事件発生から57年…袴田事件でようやく手をかけた『再審の扉』日本の司法はなぜこれほど時間がかかるのか
57年前の1966年、静岡市で一家4人が殺害されたいわゆる「袴田事件」の裁判のやり直しが2023年10月27日、ようやく始まりました。 【動画で見る】事件発生から57年…袴田事件でようやく手をかけた『再審の扉』日本の司法はなぜこれほど時間がかかるのか 死刑判決を受け、無罪を訴える袴田巌さんは87歳になりました。なぜ「再審の扉」が開くまでにこれほど時間がかかるのでしょうか。
■袴田事件の再審 57年経ちようやく始まる
再審開始の10月27日の朝、静岡県浜松市。 袴田巌さんの姉・ひで子さん(90): 「やっと始まる。57 年戦ってやっと再審開始になりました。望むことはね、真実を望むってこと。

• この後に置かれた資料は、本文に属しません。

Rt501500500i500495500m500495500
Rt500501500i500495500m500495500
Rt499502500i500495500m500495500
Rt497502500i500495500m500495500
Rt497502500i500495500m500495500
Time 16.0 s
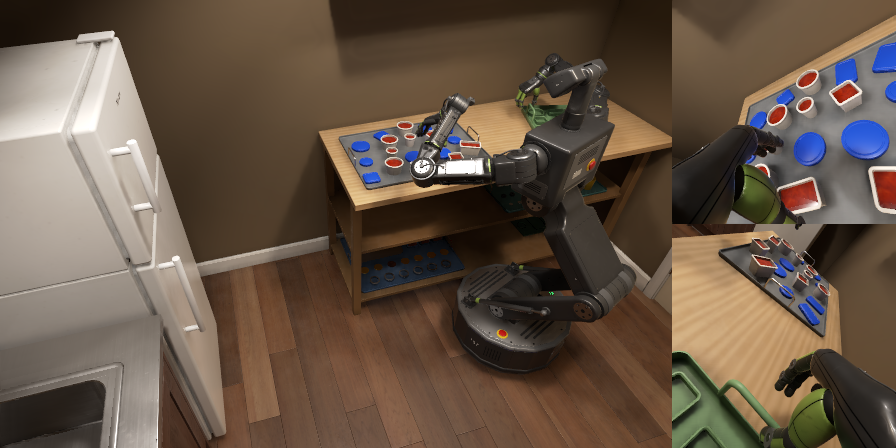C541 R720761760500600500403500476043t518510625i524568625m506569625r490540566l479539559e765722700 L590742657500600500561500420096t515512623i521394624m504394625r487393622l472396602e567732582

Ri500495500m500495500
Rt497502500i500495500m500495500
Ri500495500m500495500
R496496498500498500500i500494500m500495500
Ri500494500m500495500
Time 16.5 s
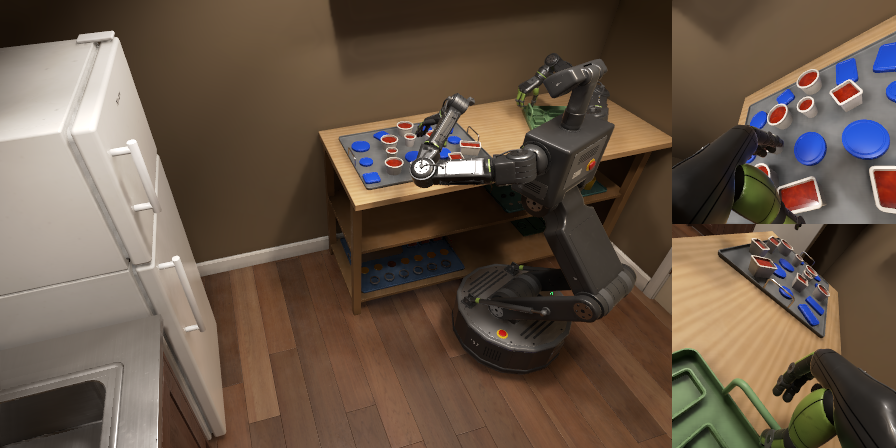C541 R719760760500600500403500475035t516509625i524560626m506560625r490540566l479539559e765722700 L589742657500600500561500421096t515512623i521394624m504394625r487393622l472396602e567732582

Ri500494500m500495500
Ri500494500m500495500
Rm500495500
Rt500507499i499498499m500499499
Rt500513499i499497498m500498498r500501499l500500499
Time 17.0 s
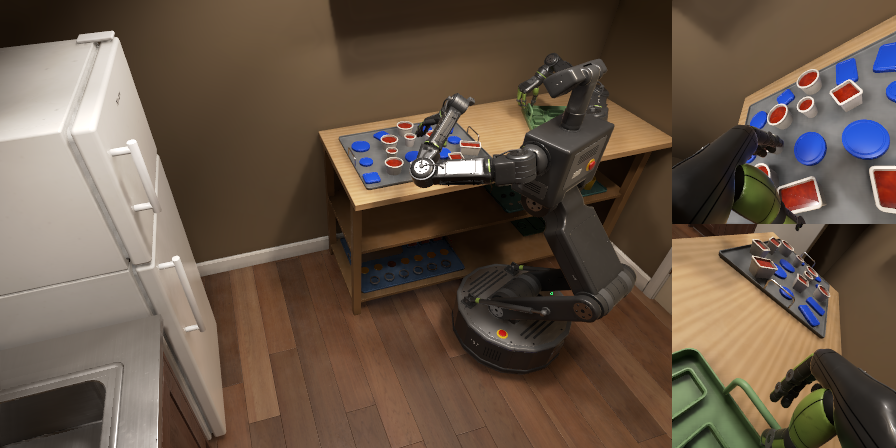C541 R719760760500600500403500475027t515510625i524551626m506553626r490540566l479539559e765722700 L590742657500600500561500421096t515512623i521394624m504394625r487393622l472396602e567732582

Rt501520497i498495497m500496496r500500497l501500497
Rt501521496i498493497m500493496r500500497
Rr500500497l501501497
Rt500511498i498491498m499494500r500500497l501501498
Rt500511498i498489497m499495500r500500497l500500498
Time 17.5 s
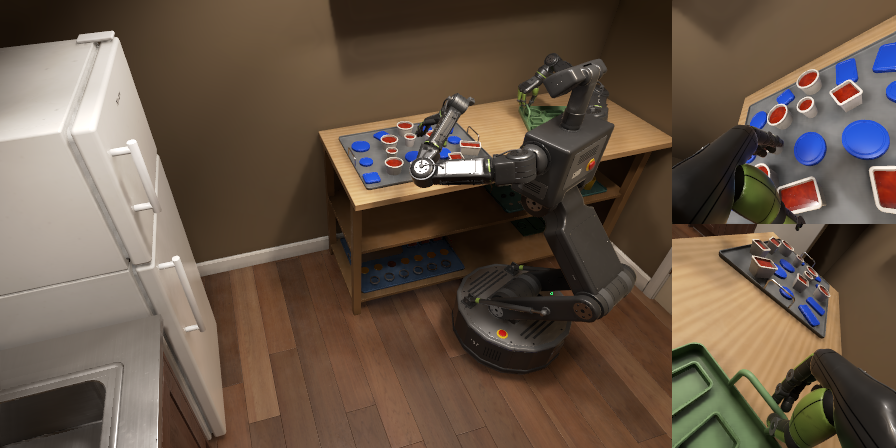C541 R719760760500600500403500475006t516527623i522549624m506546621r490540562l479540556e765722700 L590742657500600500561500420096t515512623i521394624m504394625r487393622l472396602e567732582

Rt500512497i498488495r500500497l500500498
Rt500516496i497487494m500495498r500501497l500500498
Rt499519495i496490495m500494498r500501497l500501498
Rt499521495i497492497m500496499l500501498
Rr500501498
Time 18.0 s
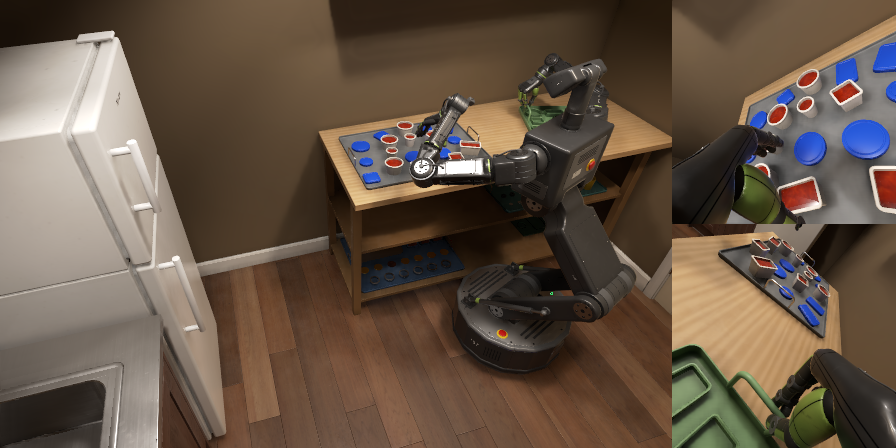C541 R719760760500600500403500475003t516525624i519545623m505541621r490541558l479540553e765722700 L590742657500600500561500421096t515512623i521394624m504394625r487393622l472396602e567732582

巌は無実だから、無罪ということを望んでおります」
Q.巌さんに何と声をかけてきましたか ひで子さん: 「巌はね、昨日から腰が痛いと言ってまだ寝ています。きょうはね『静岡行ってくるでね』と 言って出てきたんです」 事件から57年、ようやく手をかけた「再審」の扉。死刑囚となった弟の無罪を求め、90歳の姉の「新たな戦い」が始まりました。
57年前の1966年、静岡市清水区のみそ製造会社専務の自宅で一家4人が殺害されました。いわゆる「袴田事件」です。
逮捕されたのは、従業員で元プロボクサーの袴田巌さん、当時は30歳でした。長時間の取り調べの末、自白しましたが、裁判では一貫して無罪を主張。
しかし事件から1年2カ月も経ってから、みそのタンクの中で5点の衣類が発見。
袴田さんの「犯行時の着衣」と認定され、死刑が確定しました。
■釈放後も残った拘禁反応…さらに9年で漸く「再審決定」
その後は、再審請求を続けること約30年。2度目の再審請求では衣類のカラー写真など、およそ600点にも上る証拠が静岡地検から新たに開示されました。 2014年3月、静岡地裁は「捜査機関が重要な証拠を捏造した可能性がある」として、再審開始を決定し、袴田さんは47年と7カ月ぶりに釈放されました。
釈放後、袴田さんは3つ年上の姉・ひで子さんの家で暮らし始めましたが、長い拘置所生活と死刑への恐怖で「拘禁反応」を起こし、正常な状態ではいられなくなっていました。